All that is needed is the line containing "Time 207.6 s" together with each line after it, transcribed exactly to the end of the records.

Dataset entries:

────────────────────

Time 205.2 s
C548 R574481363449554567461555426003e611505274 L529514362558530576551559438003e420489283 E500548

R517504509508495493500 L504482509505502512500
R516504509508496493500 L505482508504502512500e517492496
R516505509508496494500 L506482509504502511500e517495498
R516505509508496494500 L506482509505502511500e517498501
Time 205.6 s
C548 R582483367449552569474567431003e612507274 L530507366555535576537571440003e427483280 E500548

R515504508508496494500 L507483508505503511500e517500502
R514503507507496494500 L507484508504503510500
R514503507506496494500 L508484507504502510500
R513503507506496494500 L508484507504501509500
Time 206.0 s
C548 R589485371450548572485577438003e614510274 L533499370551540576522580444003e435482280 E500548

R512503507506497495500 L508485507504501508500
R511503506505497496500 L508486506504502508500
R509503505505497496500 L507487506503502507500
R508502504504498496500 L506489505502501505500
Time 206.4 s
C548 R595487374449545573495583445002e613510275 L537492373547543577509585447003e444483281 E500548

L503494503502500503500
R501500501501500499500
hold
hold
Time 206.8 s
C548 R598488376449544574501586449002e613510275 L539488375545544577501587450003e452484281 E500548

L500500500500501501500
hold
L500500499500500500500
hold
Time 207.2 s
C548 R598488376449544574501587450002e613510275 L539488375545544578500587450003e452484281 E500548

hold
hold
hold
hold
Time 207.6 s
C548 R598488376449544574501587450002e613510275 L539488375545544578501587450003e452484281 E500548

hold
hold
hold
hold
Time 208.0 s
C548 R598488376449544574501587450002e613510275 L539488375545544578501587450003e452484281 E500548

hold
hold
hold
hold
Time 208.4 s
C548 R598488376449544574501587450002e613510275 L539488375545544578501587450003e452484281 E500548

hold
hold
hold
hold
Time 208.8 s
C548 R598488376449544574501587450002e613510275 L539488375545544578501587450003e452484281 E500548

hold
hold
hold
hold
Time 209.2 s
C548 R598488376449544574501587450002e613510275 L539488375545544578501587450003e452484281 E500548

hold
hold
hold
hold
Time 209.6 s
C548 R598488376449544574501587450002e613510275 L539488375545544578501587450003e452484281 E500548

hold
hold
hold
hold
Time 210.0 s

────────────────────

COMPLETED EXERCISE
Time 207.6 s
C548 R598488376449544574501587450002e613510275 L539488375545544578501587450003e452484281 E500548

hold
hold
hold
hold
Time 208.0 s
C548 R598488376449544574501587450002e613510275 L539488375545544578501587450003e452484281 E500548

hold
hold
hold
hold
Time 208.4 s
C548 R598488376449544574501587450002e613510275 L539488375545544578501587450003e452484281 E500548

hold
hold
hold
hold
Time 208.8 s
C548 R598488376449544574501587450002e613510275 L539488375545544578501587450003e452484281 E500548

hold
hold
hold
hold
Time 209.2 s
C548 R598488376449544574501587450002e613510275 L539488375545544578501587450003e452484281 E500548

hold
hold
hold
hold
Time 209.6 s
C548 R598488376449544574501587450002e613510275 L539488375545544578501587450003e452484281 E500548

hold
hold
hold
hold
Time 210.0 s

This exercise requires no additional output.